Metabolism and Excretion
Of subcutaneously administered treprostinil, only 4% is excreted unchanged in urine. Treprostinil is substantially metabolized by the liver, primarily by CYP2C8. Metabolites are excreted in urine (79%) and feces (13%) over 10 days. Five apparently inactive metabolites were detected in the urine, each accounting for 10-15% of the dose administered. Four of the metabolites are products of oxidation of the 3-hydroxyloctyl side chain and one is a glucuroconjugated derivative (treprostinil glucuronide).

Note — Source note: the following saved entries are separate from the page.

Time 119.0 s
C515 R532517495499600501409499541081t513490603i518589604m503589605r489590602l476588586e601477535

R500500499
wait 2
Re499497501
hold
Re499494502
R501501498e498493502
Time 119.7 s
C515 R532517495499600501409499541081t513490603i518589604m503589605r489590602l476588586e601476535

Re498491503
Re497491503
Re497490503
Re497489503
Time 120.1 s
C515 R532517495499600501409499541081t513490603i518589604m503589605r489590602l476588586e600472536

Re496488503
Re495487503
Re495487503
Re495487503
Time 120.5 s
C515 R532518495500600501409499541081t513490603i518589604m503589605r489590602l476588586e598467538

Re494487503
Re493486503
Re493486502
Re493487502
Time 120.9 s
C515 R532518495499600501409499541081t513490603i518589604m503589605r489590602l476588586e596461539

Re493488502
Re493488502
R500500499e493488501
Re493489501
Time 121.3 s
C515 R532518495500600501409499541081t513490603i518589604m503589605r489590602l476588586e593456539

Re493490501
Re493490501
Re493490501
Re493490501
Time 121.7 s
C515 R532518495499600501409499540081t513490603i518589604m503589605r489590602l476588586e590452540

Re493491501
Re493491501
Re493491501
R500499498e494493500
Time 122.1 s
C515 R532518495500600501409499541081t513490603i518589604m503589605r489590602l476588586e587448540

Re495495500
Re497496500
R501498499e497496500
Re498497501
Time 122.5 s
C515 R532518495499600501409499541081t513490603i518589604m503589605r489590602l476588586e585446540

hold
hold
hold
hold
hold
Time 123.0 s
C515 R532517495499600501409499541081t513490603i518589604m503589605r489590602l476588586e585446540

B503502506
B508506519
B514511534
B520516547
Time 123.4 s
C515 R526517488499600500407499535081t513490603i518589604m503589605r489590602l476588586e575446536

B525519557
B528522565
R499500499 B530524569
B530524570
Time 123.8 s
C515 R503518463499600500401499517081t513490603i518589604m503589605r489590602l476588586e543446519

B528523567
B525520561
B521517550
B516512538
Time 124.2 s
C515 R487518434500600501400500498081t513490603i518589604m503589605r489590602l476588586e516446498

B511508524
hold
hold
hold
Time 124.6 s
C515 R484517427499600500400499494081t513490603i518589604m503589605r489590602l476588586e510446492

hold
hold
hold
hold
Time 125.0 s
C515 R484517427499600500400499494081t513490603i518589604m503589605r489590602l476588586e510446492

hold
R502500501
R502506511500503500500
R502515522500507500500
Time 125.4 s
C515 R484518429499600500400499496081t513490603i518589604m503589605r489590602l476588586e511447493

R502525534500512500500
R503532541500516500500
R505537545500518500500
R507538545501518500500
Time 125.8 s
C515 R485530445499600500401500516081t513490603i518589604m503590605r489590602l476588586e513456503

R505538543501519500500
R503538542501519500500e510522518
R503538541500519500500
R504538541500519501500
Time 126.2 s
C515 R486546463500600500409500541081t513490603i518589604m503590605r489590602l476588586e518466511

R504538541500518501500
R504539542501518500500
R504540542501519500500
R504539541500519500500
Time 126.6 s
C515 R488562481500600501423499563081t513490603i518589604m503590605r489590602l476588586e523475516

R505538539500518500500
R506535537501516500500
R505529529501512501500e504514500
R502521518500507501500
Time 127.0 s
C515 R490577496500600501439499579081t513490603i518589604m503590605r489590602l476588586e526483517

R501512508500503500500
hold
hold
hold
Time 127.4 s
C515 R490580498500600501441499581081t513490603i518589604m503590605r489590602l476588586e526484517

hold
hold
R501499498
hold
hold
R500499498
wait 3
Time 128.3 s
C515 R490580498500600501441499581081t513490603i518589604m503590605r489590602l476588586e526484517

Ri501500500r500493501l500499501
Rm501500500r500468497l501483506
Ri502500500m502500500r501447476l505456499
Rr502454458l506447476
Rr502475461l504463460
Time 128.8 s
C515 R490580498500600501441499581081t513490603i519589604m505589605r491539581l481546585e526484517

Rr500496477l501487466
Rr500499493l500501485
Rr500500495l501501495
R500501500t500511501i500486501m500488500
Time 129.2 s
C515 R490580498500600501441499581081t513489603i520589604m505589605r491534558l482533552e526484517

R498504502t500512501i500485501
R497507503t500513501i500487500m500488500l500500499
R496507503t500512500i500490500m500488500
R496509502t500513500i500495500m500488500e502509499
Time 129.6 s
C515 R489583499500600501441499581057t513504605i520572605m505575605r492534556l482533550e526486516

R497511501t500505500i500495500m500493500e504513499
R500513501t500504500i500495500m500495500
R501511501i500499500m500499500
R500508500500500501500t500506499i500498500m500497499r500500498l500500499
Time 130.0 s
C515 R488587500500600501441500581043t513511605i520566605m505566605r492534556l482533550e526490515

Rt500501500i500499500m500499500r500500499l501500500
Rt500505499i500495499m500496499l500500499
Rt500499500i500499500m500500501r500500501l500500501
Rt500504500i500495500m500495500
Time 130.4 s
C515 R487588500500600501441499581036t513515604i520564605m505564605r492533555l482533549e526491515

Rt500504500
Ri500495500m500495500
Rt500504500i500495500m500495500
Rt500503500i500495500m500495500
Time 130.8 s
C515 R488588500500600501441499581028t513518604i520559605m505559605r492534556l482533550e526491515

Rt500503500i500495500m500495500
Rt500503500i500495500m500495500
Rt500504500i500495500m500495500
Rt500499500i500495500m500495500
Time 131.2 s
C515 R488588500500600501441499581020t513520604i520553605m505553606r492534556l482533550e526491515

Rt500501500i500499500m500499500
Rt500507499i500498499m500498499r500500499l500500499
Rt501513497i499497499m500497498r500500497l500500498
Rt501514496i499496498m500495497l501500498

The elimination of treprostinil (following subcutaneous administration of treprostinil) is biphasic, with a terminal elimination half-life of approximately 4 hours using a two compartment model.
Special Populations
Hepatic Insufficiency
Plasma clearance of treprostinil, delivered subcutaneously, was reduced up to 80% in subjects presenting with mild-to-moderate hepatic insufficiency. Treprostinil has not been studied in patients with severe hepatic insufficiency [see Dosage and Administration, Warnings and Precautions and Use in Specific Populations].
Renal Insufficiency
No studies have been performed in patients with renal insufficiency; therefore, since treprostinil and its metabolites are excreted mainly through the urinary route, there is the potential for an increase in both parent drug and its metabolites and an increase in systemic exposure [see Dosage and Administration, Warnings and Precautions and Use in Specific Populations].
NONCLINICAL TOXICOLOGY
Carcinogenesis, Mutagenesis, Impairment of Fertility
Long-term studies have not been performed to evaluate the carcinogenic potential of treprostinil. In vitro and in vivo genetic toxicology studies did not demonstrate any mutagenic or clastogenic effects of treprostinil. Treprostinil sodium did not affect fertility or mating performance of male or female rats given continuous subcutaneous (sc) infusions at rates of up to 450 ng treprostinil/kg/min [about 59 times the recommended starting human sc infusion rate (1.25 ng/kg/min) and 8 times the average rate (9.3 ng/kg/min) achieved in clinical trials, on a ng/m2 basis]. In this study, males were dosed from 10 weeks prior to mating and through the 2-week mating period. Females were dosed from 2 weeks prior to mating until gestational day 6.
Developmental Toxicity
In pregnant rats, continuous sc infusions of treprostinil sodium during organogenesis and late gestational development, at rates as high as 900 ng treprostinil/kg/min (about 117 times the recommended starting human sc infusion rate and about 16 times the average rate achieved in clinical trials, on a ng/m2 basis), resulted in no evidence of harm to the fetus. In pregnant rabbits, effects of continuous sc infusions of treprostinil during organogenesis were limited to an increased incidence of fetal skeletal variations (bilateral full rib or right rudimentary rib on lumbar vertebra 1) associated with maternal toxicity (reduction in body weight and food consumption) at an infusion rate of 150 ng treprostinil/kg/min (about 41 times the starting human sc infusion rate and 5 times the average rate achieved in clinical trials, on a ng/m2 basis).
Inhalational Toxicity
Rats and dogs that received daily administrations of treprostinil by inhalation for 3 months developed respiratory tract lesions (respiratory epithelial degeneration, goblet cell hyperplasia/hypertrophy, epithelial ulceration, squamous epithelial degeneration and necrosis, and lung hemorrhage). Some of the same lesions seen in animals sacrificed at the end of treatment (larynx, lung and nasal cavity lesions in rats, and lesions of the larynx in dogs) were also observed in animals sacrificed after a 4-week recovery period. Rats also developed cardiac changes (degeneration/fibrosis). A no-effect dose level for these effects was not demonstrated in rats (doses as low as 7 µg/kg/day were administered); whereas 107 µg/kg/day was a no-effect dose level in dogs.